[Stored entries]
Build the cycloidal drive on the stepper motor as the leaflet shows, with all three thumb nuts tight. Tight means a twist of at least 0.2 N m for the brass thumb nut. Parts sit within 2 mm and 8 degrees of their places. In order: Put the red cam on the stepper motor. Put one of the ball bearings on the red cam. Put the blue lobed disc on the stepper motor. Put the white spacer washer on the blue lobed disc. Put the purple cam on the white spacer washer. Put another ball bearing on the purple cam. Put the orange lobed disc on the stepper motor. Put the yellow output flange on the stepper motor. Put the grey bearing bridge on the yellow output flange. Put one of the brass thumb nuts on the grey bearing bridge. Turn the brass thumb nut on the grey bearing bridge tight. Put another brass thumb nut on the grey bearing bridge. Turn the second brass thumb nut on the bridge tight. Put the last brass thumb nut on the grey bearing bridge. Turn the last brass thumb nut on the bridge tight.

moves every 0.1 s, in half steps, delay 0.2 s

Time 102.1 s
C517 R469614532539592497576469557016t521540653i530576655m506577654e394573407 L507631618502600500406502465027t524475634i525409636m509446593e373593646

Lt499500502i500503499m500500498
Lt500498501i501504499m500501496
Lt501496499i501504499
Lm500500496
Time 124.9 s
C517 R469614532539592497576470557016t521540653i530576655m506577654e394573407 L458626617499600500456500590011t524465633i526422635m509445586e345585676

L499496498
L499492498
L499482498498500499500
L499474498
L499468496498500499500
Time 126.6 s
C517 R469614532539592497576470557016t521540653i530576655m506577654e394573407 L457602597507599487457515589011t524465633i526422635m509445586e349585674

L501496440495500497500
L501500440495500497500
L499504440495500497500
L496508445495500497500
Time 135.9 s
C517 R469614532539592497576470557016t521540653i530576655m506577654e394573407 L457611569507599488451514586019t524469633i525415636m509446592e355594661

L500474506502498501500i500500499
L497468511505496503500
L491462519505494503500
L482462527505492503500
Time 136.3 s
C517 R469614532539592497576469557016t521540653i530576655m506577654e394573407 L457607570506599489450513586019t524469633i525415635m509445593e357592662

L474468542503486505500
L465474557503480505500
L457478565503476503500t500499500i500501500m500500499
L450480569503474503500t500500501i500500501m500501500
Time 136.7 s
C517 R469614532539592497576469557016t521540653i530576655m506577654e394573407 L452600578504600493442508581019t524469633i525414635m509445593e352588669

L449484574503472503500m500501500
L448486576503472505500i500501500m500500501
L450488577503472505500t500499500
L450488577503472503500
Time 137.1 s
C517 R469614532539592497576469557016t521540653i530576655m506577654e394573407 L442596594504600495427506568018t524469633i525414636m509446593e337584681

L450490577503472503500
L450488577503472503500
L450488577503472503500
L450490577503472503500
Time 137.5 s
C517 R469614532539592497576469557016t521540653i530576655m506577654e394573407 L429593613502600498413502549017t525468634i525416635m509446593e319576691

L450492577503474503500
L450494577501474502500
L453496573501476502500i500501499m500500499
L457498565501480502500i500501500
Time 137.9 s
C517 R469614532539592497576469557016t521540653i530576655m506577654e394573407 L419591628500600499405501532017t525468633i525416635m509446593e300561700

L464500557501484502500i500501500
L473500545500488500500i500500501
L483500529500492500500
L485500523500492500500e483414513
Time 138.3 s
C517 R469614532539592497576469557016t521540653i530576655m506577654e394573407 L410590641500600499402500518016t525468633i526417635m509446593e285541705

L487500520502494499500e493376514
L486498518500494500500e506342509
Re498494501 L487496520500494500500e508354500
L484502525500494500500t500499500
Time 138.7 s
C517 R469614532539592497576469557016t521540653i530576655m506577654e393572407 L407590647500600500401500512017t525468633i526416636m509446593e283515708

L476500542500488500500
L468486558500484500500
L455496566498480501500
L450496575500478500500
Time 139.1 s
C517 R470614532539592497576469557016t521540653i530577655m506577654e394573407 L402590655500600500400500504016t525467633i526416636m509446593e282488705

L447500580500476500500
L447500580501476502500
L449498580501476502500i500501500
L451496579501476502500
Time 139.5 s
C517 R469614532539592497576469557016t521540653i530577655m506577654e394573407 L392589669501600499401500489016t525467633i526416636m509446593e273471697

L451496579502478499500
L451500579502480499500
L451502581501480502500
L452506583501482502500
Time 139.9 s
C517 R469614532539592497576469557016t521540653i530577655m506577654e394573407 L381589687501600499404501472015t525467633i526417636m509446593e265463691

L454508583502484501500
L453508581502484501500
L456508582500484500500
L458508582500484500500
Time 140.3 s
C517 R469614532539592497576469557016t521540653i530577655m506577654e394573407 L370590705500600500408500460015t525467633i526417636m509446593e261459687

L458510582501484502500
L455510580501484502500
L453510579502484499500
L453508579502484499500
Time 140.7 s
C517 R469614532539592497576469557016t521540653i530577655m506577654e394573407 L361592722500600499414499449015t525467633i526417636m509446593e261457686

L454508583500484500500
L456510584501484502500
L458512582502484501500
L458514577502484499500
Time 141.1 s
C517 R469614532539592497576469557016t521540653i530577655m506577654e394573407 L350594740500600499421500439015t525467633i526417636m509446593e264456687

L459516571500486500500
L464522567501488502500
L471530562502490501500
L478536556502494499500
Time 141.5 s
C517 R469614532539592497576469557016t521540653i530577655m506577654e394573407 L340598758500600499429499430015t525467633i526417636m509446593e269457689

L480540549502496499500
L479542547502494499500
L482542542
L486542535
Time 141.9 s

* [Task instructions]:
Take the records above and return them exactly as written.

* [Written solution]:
Build the cycloidal drive on the stepper motor as the leaflet shows, with all three thumb nuts tight. Tight means a twist of at least 0.2 N m for the brass thumb nut. Parts sit within 2 mm and 8 degrees of their places. In order: Put the red cam on the stepper motor. Put one of the ball bearings on the red cam. Put the blue lobed disc on the stepper motor. Put the white spacer washer on the blue lobed disc. Put the purple cam on the white spacer washer. Put another ball bearing on the purple cam. Put the orange lobed disc on the stepper motor. Put the yellow output flange on the stepper motor. Put the grey bearing bridge on the yellow output flange. Put one of the brass thumb nuts on the grey bearing bridge. Turn the brass thumb nut on the grey bearing bridge tight. Put another brass thumb nut on the grey bearing bridge. Turn the second brass thumb nut on the bridge tight. Put the last brass thumb nut on the grey bearing bridge. Turn the last brass thumb nut on the bridge tight.

moves every 0.1 s, in half steps, delay 0.2 s

Time 102.1 s
C517 R469614532539592497576469557016t521540653i530576655m506577654e394573407 L507631618502600500406502465027t524475634i525409636m509446593e373593646

Lt499500502i500503499m500500498
Lt500498501i501504499m500501496
Lt501496499i501504499
Lm500500496
Time 124.9 s
C517 R469614532539592497576470557016t521540653i530576655m506577654e394573407 L458626617499600500456500590011t524465633i526422635m509445586e345585676

L499496498
L499492498
L499482498498500499500
L499474498
L499468496498500499500
Time 126.6 s
C517 R469614532539592497576470557016t521540653i530576655m506577654e394573407 L457602597507599487457515589011t524465633i526422635m509445586e349585674

L501496440495500497500
L501500440495500497500
L499504440495500497500
L496508445495500497500
Time 135.9 s
C517 R469614532539592497576470557016t521540653i530576655m506577654e394573407 L457611569507599488451514586019t524469633i525415636m509446592e355594661

L500474506502498501500i500500499
L497468511505496503500
L491462519505494503500
L482462527505492503500
Time 136.3 s
C517 R469614532539592497576469557016t521540653i530576655m506577654e394573407 L457607570506599489450513586019t524469633i525415635m509445593e357592662

L474468542503486505500
L465474557503480505500
L457478565503476503500t500499500i500501500m500500499
L450480569503474503500t500500501i500500501m500501500
Time 136.7 s
C517 R469614532539592497576469557016t521540653i530576655m506577654e394573407 L452600578504600493442508581019t524469633i525414635m509445593e352588669

L449484574503472503500m500501500
L448486576503472505500i500501500m500500501
L450488577503472505500t500499500
L450488577503472503500
Time 137.1 s
C517 R469614532539592497576469557016t521540653i530576655m506577654e394573407 L442596594504600495427506568018t524469633i525414636m509446593e337584681

L450490577503472503500
L450488577503472503500
L450488577503472503500
L450490577503472503500
Time 137.5 s
C517 R469614532539592497576469557016t521540653i530576655m506577654e394573407 L429593613502600498413502549017t525468634i525416635m509446593e319576691

L450492577503474503500
L450494577501474502500
L453496573501476502500i500501499m500500499
L457498565501480502500i500501500
Time 137.9 s
C517 R469614532539592497576469557016t521540653i530576655m506577654e394573407 L419591628500600499405501532017t525468633i525416635m509446593e300561700

L464500557501484502500i500501500
L473500545500488500500i500500501
L483500529500492500500
L485500523500492500500e483414513
Time 138.3 s
C517 R469614532539592497576469557016t521540653i530576655m506577654e394573407 L410590641500600499402500518016t525468633i526417635m509446593e285541705

L487500520502494499500e493376514
L486498518500494500500e506342509
Re498494501 L487496520500494500500e508354500
L484502525500494500500t500499500
Time 138.7 s
C517 R469614532539592497576469557016t521540653i530576655m506577654e393572407 L407590647500600500401500512017t525468633i526416636m509446593e283515708

L476500542500488500500
L468486558500484500500
L455496566498480501500
L450496575500478500500
Time 139.1 s
C517 R470614532539592497576469557016t521540653i530577655m506577654e394573407 L402590655500600500400500504016t525467633i526416636m509446593e282488705

L447500580500476500500
L447500580501476502500
L449498580501476502500i500501500
L451496579501476502500
Time 139.5 s
C517 R469614532539592497576469557016t521540653i530577655m506577654e394573407 L392589669501600499401500489016t525467633i526416636m509446593e273471697

L451496579502478499500
L451500579502480499500
L451502581501480502500
L452506583501482502500
Time 139.9 s
C517 R469614532539592497576469557016t521540653i530577655m506577654e394573407 L381589687501600499404501472015t525467633i526417636m509446593e265463691

L454508583502484501500
L453508581502484501500
L456508582500484500500
L458508582500484500500
Time 140.3 s
C517 R469614532539592497576469557016t521540653i530577655m506577654e394573407 L370590705500600500408500460015t525467633i526417636m509446593e261459687

L458510582501484502500
L455510580501484502500
L453510579502484499500
L453508579502484499500
Time 140.7 s
C517 R469614532539592497576469557016t521540653i530577655m506577654e394573407 L361592722500600499414499449015t525467633i526417636m509446593e261457686

L454508583500484500500
L456510584501484502500
L458512582502484501500
L458514577502484499500
Time 141.1 s
C517 R469614532539592497576469557016t521540653i530577655m506577654e394573407 L350594740500600499421500439015t525467633i526417636m509446593e264456687

L459516571500486500500
L464522567501488502500
L471530562502490501500
L478536556502494499500
Time 141.5 s
C517 R469614532539592497576469557016t521540653i530577655m506577654e394573407 L340598758500600499429499430015t525467633i526417636m509446593e269457689

L480540549502496499500
L479542547502494499500
L482542542
L486542535
Time 141.9 s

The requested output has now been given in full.